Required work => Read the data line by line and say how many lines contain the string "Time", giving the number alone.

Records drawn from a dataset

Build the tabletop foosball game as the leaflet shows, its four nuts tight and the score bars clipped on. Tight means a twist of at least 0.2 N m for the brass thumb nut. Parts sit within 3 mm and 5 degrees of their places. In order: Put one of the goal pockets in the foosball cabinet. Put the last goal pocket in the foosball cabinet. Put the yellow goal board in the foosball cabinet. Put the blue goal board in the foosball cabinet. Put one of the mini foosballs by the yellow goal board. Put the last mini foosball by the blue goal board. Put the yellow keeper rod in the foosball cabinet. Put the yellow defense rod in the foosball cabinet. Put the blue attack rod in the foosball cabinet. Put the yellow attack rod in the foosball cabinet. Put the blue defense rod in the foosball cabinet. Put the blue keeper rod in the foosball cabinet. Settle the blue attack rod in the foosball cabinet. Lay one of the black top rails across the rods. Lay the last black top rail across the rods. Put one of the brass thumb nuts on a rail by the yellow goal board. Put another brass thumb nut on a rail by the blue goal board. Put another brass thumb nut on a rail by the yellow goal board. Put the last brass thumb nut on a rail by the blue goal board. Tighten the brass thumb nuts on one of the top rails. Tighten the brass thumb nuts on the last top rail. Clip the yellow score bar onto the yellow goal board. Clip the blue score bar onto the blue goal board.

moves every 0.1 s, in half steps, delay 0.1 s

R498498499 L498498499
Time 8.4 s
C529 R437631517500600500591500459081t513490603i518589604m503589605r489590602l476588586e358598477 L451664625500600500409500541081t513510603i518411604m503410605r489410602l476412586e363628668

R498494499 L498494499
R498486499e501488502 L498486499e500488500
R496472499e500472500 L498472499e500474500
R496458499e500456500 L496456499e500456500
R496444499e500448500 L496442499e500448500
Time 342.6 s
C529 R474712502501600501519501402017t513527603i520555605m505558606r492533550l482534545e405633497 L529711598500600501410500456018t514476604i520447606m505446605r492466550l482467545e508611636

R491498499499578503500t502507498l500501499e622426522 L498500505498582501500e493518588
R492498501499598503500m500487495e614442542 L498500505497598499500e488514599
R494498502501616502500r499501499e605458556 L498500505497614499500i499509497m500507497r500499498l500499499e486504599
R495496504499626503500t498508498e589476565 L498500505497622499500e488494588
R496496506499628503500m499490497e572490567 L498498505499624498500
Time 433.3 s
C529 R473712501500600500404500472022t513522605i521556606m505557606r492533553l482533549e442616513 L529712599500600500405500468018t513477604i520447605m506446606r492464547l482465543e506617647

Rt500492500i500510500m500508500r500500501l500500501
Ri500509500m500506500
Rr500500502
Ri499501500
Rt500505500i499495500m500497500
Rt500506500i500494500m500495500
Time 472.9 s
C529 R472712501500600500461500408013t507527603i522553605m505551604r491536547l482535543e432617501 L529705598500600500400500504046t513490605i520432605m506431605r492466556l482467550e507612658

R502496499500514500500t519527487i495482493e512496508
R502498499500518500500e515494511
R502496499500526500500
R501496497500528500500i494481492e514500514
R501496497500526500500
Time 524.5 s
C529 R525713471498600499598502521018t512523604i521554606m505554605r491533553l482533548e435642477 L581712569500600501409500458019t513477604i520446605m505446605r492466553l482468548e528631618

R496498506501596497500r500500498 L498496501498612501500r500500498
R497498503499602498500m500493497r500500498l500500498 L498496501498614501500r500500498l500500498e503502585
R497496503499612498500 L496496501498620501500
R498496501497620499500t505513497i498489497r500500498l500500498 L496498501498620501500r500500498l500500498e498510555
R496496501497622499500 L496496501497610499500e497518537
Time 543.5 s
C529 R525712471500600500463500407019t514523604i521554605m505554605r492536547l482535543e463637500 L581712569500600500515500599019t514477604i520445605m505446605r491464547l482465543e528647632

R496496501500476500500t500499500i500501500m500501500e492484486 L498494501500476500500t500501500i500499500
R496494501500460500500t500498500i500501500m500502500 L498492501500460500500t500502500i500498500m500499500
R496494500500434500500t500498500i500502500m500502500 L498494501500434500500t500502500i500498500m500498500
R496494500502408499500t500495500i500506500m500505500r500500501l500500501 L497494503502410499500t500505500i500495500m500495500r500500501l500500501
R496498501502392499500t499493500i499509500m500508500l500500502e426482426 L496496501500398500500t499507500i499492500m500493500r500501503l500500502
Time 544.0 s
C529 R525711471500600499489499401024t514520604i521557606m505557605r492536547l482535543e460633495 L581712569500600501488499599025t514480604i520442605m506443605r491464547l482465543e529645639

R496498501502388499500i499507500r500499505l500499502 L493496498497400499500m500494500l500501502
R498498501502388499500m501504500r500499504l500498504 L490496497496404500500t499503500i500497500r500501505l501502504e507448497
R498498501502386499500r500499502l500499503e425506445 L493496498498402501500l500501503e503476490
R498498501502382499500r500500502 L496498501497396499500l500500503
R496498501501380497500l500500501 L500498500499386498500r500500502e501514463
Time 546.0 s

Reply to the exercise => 8